A nurse in the intensive care unit at Humber River Hospital in Toronto, Canada, wears a sticker on her visor to comfort Covid-19 patients on April 28, 2021 (AFP - Cole Burston)

A nurse in the intensive care unit at Humber River Hospital in Toronto, Canada, wears a sticker on her visor to comfort Covid-19 patients on April 28, 2021 (AFP – Cole Burston)

“He was so scared, he could barely breathe,” said Melody Baril, who performed the intubation. “We try to give them a little hope, a little energy, but the death rate is so high when it comes to that.”

About 8,000 people have died in Ontario since the start of the pandemic, or one-third of the deaths recorded in Canada. The province has nearly 40% of the total cases in the country.

After a peak in mid-April, the number of new daily infections has fallen slightly for ten days and vaccination is accelerating, yet the number of patients in intensive care continues to increase.

Fearing that the situation will continue, some caregivers say they are angry with the government of Premier Doug Ford – much criticized for its management of the third wave – but also against part of the population.

Anesthesiologist Jason Cyr (C) advises a team of frontline healthcare workers at Humber River Hospital in Toronto, Canada before returning a patient with coronavirus to the intensive care unit April 28, 2021 (AFP - Cole Burston)

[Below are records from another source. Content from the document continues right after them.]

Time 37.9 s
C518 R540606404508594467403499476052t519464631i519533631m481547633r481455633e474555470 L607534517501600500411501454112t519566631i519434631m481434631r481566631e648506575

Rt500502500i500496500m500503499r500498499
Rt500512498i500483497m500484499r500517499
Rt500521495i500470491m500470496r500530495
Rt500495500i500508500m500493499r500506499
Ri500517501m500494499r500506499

Anesthesiologist Jason Cyr (C) advises a team of frontline healthcare workers at Humber River Hospital in Toronto, Canada before returning a patient with coronavirus to the intensive care unit April 28, 2021 (AFP – Cole Burston)

“I feel frustrated,” says Sarah Banani, a 49-year-old nurse. “I think stronger and faster action might have been taken when the variants were seen to take hold.”

“We all feel like we’ve been abandoned by society a bit. A lot of people feel helpless,” adds Jamie Spiegelman, a doctor. “When I go out and see the traffic, the people in the malls who don’t take the necessary precautions, it’s disappointing.”